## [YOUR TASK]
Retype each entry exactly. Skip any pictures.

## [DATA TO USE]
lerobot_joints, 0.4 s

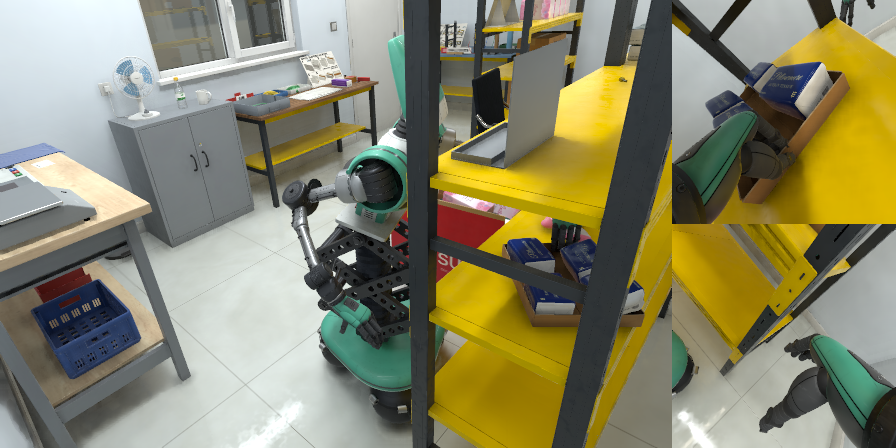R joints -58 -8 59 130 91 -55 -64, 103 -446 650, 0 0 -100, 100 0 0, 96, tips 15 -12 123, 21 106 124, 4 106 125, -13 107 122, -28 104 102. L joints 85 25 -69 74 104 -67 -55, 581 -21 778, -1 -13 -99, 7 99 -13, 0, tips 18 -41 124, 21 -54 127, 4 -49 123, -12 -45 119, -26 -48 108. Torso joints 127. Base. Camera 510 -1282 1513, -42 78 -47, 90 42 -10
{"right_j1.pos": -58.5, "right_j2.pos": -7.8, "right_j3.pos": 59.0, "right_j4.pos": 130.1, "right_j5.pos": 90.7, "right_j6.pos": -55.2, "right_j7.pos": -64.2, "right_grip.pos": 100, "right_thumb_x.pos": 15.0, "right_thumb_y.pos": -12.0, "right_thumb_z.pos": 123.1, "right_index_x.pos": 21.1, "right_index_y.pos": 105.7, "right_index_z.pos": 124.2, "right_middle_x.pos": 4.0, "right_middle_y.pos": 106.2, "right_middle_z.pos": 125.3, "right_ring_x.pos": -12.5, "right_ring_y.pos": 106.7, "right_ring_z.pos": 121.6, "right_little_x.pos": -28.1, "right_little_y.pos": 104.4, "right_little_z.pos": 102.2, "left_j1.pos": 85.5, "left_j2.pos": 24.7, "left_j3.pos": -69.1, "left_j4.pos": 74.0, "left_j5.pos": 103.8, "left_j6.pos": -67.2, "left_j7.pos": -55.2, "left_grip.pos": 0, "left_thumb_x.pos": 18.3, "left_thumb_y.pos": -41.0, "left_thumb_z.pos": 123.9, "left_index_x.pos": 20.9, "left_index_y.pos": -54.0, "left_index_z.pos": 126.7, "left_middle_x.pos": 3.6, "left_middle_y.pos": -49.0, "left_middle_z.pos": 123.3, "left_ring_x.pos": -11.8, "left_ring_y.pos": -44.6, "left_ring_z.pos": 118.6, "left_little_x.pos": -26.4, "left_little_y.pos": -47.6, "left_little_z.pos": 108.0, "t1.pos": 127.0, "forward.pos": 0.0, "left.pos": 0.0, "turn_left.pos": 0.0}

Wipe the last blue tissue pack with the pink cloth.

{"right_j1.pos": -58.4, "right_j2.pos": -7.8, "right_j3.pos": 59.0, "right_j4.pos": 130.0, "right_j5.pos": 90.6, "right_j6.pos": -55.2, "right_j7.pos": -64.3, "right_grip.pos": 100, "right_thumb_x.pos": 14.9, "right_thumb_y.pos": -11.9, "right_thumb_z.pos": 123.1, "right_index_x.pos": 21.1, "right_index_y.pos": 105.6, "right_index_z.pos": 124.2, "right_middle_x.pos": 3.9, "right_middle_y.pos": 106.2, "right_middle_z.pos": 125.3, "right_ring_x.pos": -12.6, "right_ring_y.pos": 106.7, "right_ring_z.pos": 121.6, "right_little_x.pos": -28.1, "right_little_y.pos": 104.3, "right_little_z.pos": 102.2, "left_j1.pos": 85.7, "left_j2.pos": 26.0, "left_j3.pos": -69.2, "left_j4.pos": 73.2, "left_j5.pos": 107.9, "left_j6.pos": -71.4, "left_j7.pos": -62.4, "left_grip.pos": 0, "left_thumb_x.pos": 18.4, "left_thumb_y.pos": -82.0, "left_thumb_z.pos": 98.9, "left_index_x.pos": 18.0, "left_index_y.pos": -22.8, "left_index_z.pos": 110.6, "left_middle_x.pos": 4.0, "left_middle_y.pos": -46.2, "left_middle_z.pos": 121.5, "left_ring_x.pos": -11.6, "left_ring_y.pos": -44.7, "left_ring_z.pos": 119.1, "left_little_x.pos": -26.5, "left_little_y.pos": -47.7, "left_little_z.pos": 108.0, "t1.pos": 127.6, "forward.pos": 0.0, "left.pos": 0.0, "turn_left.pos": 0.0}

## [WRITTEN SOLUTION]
lerobot_joints, 0.4 s

R joints -58 -8 59 130 91 -55 -64, 103 -446 650, 0 0 -100, 100 0 0, 96, tips 15 -12 123, 21 106 124, 4 106 125, -13 107 122, -28 104 102. L joints 85 25 -69 74 104 -67 -55, 581 -21 778, -1 -13 -99, 7 99 -13, 0, tips 18 -41 124, 21 -54 127, 4 -49 123, -12 -45 119, -26 -48 108. Torso joints 127. Base. Camera 510 -1282 1513, -42 78 -47, 90 42 -10
{"right_j1.pos": -58.5, "right_j2.pos": -7.8, "right_j3.pos": 59.0, "right_j4.pos": 130.1, "right_j5.pos": 90.7, "right_j6.pos": -55.2, "right_j7.pos": -64.2, "right_grip.pos": 100, "right_thumb_x.pos": 15.0, "right_thumb_y.pos": -12.0, "right_thumb_z.pos": 123.1, "right_index_x.pos": 21.1, "right_index_y.pos": 105.7, "right_index_z.pos": 124.2, "right_middle_x.pos": 4.0, "right_middle_y.pos": 106.2, "right_middle_z.pos": 125.3, "right_ring_x.pos": -12.5, "right_ring_y.pos": 106.7, "right_ring_z.pos": 121.6, "right_little_x.pos": -28.1, "right_little_y.pos": 104.4, "right_little_z.pos": 102.2, "left_j1.pos": 85.5, "left_j2.pos": 24.7, "left_j3.pos": -69.1, "left_j4.pos": 74.0, "left_j5.pos": 103.8, "left_j6.pos": -67.2, "left_j7.pos": -55.2, "left_grip.pos": 0, "left_thumb_x.pos": 18.3, "left_thumb_y.pos": -41.0, "left_thumb_z.pos": 123.9, "left_index_x.pos": 20.9, "left_index_y.pos": -54.0, "left_index_z.pos": 126.7, "left_middle_x.pos": 3.6, "left_middle_y.pos": -49.0, "left_middle_z.pos": 123.3, "left_ring_x.pos": -11.8, "left_ring_y.pos": -44.6, "left_ring_z.pos": 118.6, "left_little_x.pos": -26.4, "left_little_y.pos": -47.6, "left_little_z.pos": 108.0, "t1.pos": 127.0, "forward.pos": 0.0, "left.pos": 0.0, "turn_left.pos": 0.0}

Wipe the last blue tissue pack with the pink cloth.

{"right_j1.pos": -58.4, "right_j2.pos": -7.8, "right_j3.pos": 59.0, "right_j4.pos": 130.0, "right_j5.pos": 90.6, "right_j6.pos": -55.2, "right_j7.pos": -64.3, "right_grip.pos": 100, "right_thumb_x.pos": 14.9, "right_thumb_y.pos": -11.9, "right_thumb_z.pos": 123.1, "right_index_x.pos": 21.1, "right_index_y.pos": 105.6, "right_index_z.pos": 124.2, "right_middle_x.pos": 3.9, "right_middle_y.pos": 106.2, "right_middle_z.pos": 125.3, "right_ring_x.pos": -12.6, "right_ring_y.pos": 106.7, "right_ring_z.pos": 121.6, "right_little_x.pos": -28.1, "right_little_y.pos": 104.3, "right_little_z.pos": 102.2, "left_j1.pos": 85.7, "left_j2.pos": 26.0, "left_j3.pos": -69.2, "left_j4.pos": 73.2, "left_j5.pos": 107.9, "left_j6.pos": -71.4, "left_j7.pos": -62.4, "left_grip.pos": 0, "left_thumb_x.pos": 18.4, "left_thumb_y.pos": -82.0, "left_thumb_z.pos": 98.9, "left_index_x.pos": 18.0, "left_index_y.pos": -22.8, "left_index_z.pos": 110.6, "left_middle_x.pos": 4.0, "left_middle_y.pos": -46.2, "left_middle_z.pos": 121.5, "left_ring_x.pos": -11.6, "left_ring_y.pos": -44.7, "left_ring_z.pos": 119.1, "left_little_x.pos": -26.5, "left_little_y.pos": -47.7, "left_little_z.pos": 108.0, "t1.pos": 127.6, "forward.pos": 0.0, "left.pos": 0.0, "turn_left.pos": 0.0}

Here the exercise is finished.